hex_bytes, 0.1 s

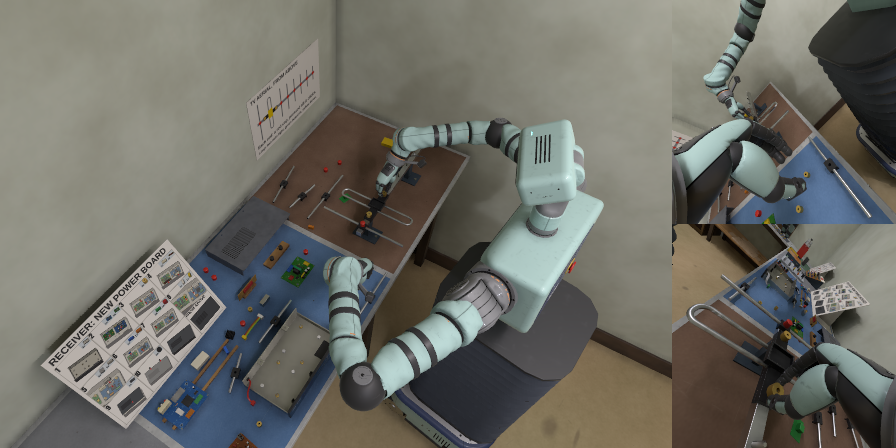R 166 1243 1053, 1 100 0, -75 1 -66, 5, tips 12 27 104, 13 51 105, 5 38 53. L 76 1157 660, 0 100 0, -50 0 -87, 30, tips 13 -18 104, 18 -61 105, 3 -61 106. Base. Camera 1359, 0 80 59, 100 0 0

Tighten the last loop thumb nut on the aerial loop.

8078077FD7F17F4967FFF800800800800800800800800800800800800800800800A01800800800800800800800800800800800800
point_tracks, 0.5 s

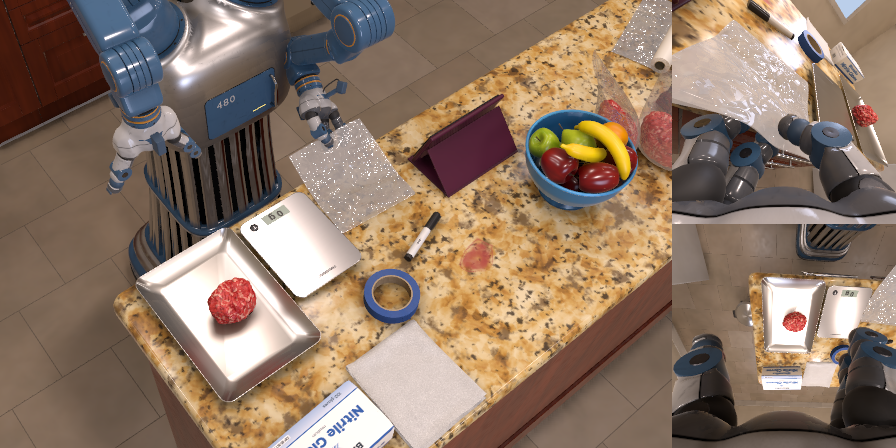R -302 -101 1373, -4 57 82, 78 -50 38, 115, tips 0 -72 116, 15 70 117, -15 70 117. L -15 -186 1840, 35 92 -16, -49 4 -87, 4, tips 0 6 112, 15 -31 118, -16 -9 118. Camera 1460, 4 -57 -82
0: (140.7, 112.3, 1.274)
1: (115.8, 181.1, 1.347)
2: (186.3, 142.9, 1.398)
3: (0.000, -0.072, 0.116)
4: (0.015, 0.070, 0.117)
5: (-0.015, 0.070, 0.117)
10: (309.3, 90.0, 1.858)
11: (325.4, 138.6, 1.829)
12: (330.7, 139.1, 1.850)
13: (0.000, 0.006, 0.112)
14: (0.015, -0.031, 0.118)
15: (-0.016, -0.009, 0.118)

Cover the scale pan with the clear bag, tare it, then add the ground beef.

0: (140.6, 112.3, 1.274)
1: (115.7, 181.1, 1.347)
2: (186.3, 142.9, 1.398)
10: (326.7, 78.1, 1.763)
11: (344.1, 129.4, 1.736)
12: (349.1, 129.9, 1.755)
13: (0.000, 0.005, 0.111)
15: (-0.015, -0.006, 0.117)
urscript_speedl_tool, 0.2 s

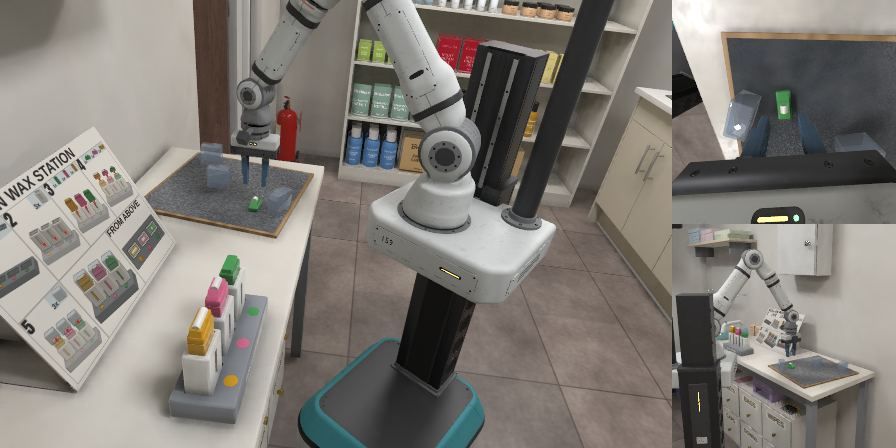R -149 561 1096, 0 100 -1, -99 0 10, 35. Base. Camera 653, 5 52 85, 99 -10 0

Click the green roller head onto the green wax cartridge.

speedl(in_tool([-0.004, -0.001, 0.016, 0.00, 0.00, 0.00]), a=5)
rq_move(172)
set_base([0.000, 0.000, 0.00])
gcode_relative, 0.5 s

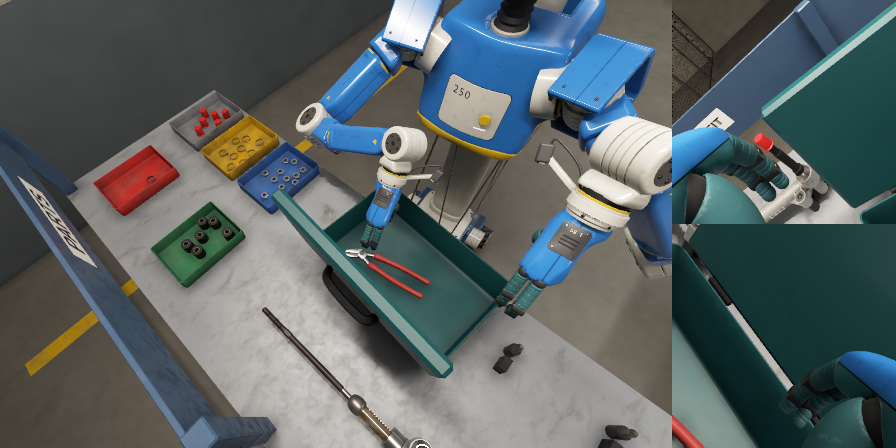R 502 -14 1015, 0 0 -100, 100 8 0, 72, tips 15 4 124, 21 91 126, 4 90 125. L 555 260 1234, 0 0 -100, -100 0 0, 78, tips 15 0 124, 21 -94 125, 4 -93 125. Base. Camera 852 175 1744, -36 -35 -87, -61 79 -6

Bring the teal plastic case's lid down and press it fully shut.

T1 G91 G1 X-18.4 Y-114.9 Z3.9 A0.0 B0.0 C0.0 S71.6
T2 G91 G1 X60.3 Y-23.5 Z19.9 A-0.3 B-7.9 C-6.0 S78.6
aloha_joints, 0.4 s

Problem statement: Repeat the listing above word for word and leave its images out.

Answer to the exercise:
hex_bytes, 0.1 s

R 166 1243 1053, 1 100 0, -75 1 -66, 5, tips 12 27 104, 13 51 105, 5 38 53. L 76 1157 660, 0 100 0, -50 0 -87, 30, tips 13 -18 104, 18 -61 105, 3 -61 106. Base. Camera 1359, 0 80 59, 100 0 0

Tighten the last loop thumb nut on the aerial loop.

8078077FD7F17F4967FFF800800800800800800800800800800800800800800800A01800800800800800800800800800800800800
point_tracks, 0.5 s

R -302 -101 1373, -4 57 82, 78 -50 38, 115, tips 0 -72 116, 15 70 117, -15 70 117. L -15 -186 1840, 35 92 -16, -49 4 -87, 4, tips 0 6 112, 15 -31 118, -16 -9 118. Camera 1460, 4 -57 -82
0: (140.7, 112.3, 1.274)
1: (115.8, 181.1, 1.347)
2: (186.3, 142.9, 1.398)
3: (0.000, -0.072, 0.116)
4: (0.015, 0.070, 0.117)
5: (-0.015, 0.070, 0.117)
10: (309.3, 90.0, 1.858)
11: (325.4, 138.6, 1.829)
12: (330.7, 139.1, 1.850)
13: (0.000, 0.006, 0.112)
14: (0.015, -0.031, 0.118)
15: (-0.016, -0.009, 0.118)

Cover the scale pan with the clear bag, tare it, then add the ground beef.

0: (140.6, 112.3, 1.274)
1: (115.7, 181.1, 1.347)
2: (186.3, 142.9, 1.398)
10: (326.7, 78.1, 1.763)
11: (344.1, 129.4, 1.736)
12: (349.1, 129.9, 1.755)
13: (0.000, 0.005, 0.111)
15: (-0.015, -0.006, 0.117)
urscript_speedl_tool, 0.2 s

R -149 561 1096, 0 100 -1, -99 0 10, 35. Base. Camera 653, 5 52 85, 99 -10 0

Click the green roller head onto the green wax cartridge.

speedl(in_tool([-0.004, -0.001, 0.016, 0.00, 0.00, 0.00]), a=5)
rq_move(172)
set_base([0.000, 0.000, 0.00])
gcode_relative, 0.5 s

R 502 -14 1015, 0 0 -100, 100 8 0, 72, tips 15 4 124, 21 91 126, 4 90 125. L 555 260 1234, 0 0 -100, -100 0 0, 78, tips 15 0 124, 21 -94 125, 4 -93 125. Base. Camera 852 175 1744, -36 -35 -87, -61 79 -6

Bring the teal plastic case's lid down and press it fully shut.

T1 G91 G1 X-18.4 Y-114.9 Z3.9 A0.0 B0.0 C0.0 S71.6
T2 G91 G1 X60.3 Y-23.5 Z19.9 A-0.3 B-7.9 C-6.0 S78.6
aloha_joints, 0.4 s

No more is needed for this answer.